1) Rhee SG., Cell signaling. H2O2 a necessary evil for cell signaling, Science, 2006; 312: 1882-3.
2) D'Autreaux B, Toledano MB,ROS as signaling molecules : mechanisms that generate specificity in ROS homeostasis, Nature Rev Mol Cell Biol, 2007; 8: 813-24.
3) Akaike T, Fujii S, Sawa T, et al., Cell signaling mediated by nitrated cyclic guanine nucleotide, Nitric Oxide, 2010; 23: 166-74.
4) Zaki MH, Fujii S, Okamoto T, et al., Cytoprotective function of heme oxygenase-1 induced by a nitrade cyclic nucleotide formed during murine salmonerllosis , J Immunol, 2009; 182: 3746-56.

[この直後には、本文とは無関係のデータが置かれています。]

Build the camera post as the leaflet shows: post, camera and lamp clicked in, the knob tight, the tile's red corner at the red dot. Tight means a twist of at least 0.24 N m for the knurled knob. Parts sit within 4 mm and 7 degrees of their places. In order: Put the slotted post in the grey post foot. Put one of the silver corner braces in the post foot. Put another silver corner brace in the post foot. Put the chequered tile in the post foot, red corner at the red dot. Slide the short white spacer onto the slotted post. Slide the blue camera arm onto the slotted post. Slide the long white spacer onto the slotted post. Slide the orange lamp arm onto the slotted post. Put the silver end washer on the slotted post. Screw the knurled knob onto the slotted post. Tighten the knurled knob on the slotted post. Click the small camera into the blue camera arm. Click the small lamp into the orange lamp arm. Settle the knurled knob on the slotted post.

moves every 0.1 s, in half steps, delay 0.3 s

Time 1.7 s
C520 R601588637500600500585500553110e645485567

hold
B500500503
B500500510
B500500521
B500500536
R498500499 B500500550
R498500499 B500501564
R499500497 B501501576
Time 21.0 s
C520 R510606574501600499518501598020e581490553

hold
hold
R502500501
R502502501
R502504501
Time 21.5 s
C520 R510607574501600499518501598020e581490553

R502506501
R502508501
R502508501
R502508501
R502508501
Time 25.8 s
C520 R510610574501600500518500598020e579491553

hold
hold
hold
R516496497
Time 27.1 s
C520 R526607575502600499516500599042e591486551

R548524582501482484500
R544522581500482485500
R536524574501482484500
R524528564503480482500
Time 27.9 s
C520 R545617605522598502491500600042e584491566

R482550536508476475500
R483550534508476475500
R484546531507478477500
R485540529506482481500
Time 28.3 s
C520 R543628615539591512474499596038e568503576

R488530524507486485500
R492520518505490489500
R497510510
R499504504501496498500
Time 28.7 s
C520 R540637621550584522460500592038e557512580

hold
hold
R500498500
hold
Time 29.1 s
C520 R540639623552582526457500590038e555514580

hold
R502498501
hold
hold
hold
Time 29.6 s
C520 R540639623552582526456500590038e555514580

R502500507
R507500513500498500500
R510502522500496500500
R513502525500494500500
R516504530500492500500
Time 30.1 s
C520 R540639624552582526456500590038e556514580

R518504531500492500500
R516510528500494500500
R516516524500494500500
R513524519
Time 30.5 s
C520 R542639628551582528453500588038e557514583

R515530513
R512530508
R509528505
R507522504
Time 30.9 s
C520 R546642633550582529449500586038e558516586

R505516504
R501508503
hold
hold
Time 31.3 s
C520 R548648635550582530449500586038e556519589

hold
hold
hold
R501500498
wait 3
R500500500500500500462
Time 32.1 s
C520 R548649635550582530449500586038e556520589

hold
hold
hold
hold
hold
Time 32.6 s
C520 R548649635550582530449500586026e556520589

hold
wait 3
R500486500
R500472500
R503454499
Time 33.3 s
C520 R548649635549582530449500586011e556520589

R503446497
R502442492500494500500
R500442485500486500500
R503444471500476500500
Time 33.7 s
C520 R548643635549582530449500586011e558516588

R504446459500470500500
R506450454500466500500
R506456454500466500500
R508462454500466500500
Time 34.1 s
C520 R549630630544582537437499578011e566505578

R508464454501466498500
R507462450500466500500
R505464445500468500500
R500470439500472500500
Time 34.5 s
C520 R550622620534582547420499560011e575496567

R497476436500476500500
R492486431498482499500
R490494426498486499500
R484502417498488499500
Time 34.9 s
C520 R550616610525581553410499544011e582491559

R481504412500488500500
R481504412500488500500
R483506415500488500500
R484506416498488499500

5) Feelisch M, Nitrated cyclic GMP as a new cellular signal , Nature Chem Biol, 2007; 3: 687-8.
6) Niki Fens, Aeiko H. Zwinderman, Exhaed Breath Profiling Enabies Discrimination of Chronic Obstructive Pulmonary Disease Asthma, American Journal of Respiratory and Critical Care Medicine, 2009; Vol 180 : 1076-1082.
7) K Alving, C Janson, L Nordvall, Performance of new hand-held device for exhald nitric oxide mesurement in adults and children, Respir Res, Published online 2006 April 20. doi ; 10. 1186/1465-9921-7-67.
8) E Hatziagorou, J Tsanakas, Assessment of airway inflamation with exhald NO measurement, Hippokratia, 2007 Apr-Jun ; 11(2): 51-62.
9) Price D, Berg J, Lindgren P., An economic evaluation of NIOX MINO airway inflamation monitor in the United Kingdom, Allegy, 2009 Mar; 64(3): 431-8.
10) Boot JD, Ridder L, Kam ML, et al. Comparison of exhaled nitric oxide measurements between NIOX MINO electrochemical and Ecomedcs chemiluminescence analyzer, Respir Med, 2008 Nov ; 102(11): 1667-71.